Recently, a number of researchers have produced research and reports in order to forecast more exactly air quality such as particulate matter and odor. However, such research mainly focuses on the atmospheric diffusion models that have been used for the air quality prediction in environmental engineering area. Even though it has various merits, it has some limitation in that it uses very limited spatial attributes such as geographical attributes.
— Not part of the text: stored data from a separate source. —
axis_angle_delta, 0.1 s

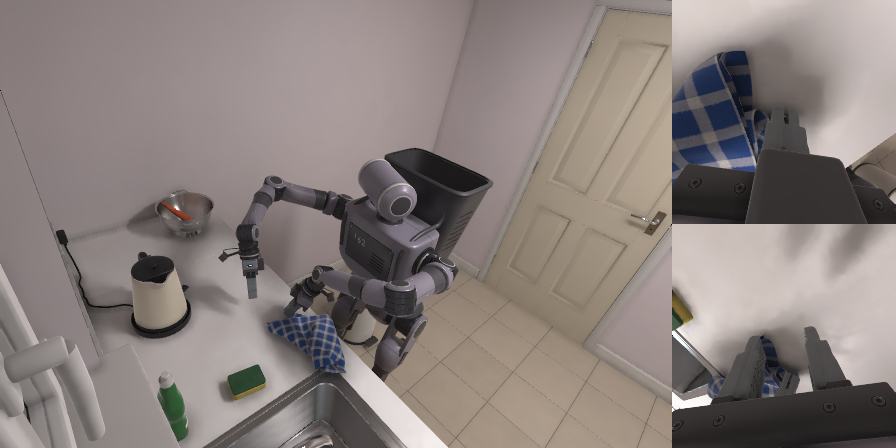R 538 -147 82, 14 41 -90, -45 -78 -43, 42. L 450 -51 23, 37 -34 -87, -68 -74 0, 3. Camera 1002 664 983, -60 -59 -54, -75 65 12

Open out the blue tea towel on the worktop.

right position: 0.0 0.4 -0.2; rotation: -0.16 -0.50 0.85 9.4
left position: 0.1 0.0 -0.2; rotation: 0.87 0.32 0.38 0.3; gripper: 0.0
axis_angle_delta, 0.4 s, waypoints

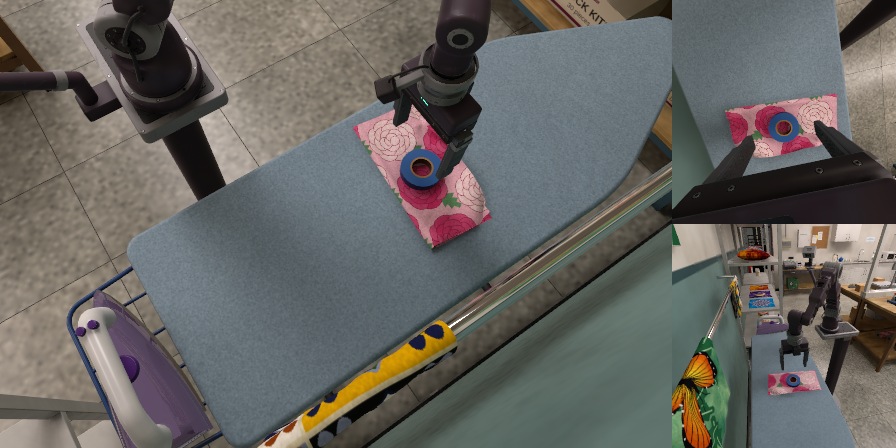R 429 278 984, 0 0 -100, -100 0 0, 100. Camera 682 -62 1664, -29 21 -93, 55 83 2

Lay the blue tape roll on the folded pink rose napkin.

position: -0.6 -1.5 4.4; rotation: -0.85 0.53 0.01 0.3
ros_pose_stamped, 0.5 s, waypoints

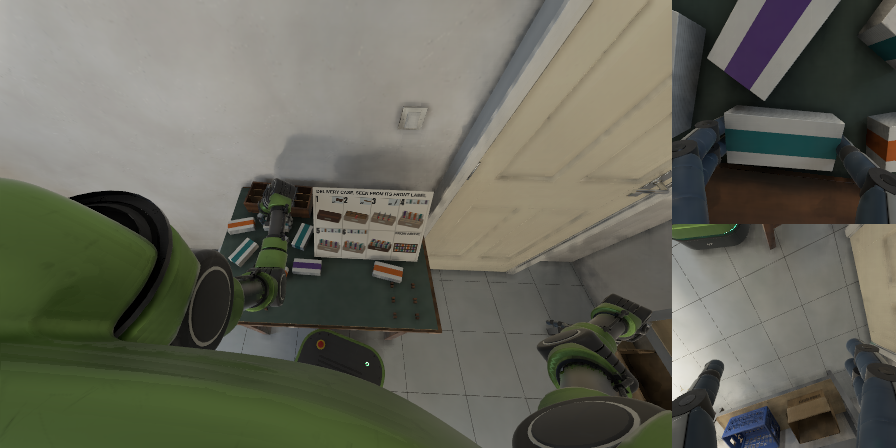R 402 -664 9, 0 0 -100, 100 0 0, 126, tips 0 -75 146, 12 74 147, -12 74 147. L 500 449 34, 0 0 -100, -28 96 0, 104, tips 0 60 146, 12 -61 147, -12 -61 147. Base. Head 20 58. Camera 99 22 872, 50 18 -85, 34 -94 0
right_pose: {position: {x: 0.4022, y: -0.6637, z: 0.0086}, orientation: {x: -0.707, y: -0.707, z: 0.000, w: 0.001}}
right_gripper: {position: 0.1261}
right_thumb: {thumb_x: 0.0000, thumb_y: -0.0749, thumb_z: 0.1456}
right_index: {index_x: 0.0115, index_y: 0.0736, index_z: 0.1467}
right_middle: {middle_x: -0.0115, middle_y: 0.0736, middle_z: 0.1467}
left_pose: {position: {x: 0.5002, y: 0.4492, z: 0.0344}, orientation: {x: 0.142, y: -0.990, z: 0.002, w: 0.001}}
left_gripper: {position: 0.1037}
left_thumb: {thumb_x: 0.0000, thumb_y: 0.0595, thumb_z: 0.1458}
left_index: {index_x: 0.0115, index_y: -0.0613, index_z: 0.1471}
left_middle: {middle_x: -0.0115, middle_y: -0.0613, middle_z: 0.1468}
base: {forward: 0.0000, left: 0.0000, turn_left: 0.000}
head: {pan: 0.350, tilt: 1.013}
Thus, we propose the new approach to forecast an air quality using a deep learning based ensemble model combining temporal and spatial predictor. The temporal predictor employs the RNN LSTM and the spatial predictor is based on the geographically weighted regression model. The ensemble model also uses the RNN LSTM that combines two models with stacking structure. The ensemble model is capable of inferring the air quality of the areas without air quality monitoring station, and even forecasting future air quality. We installed the IoT sensors measuring PM2.5, PM10, H2S, NH3, VOC at the 8 stations in Jeonju in order to gather air quality data. The numerical results showed that our new model has very exact prediction capability with comparison to the real measured data. It implies that the spatial attributes should be considered to more exact air quality prediction.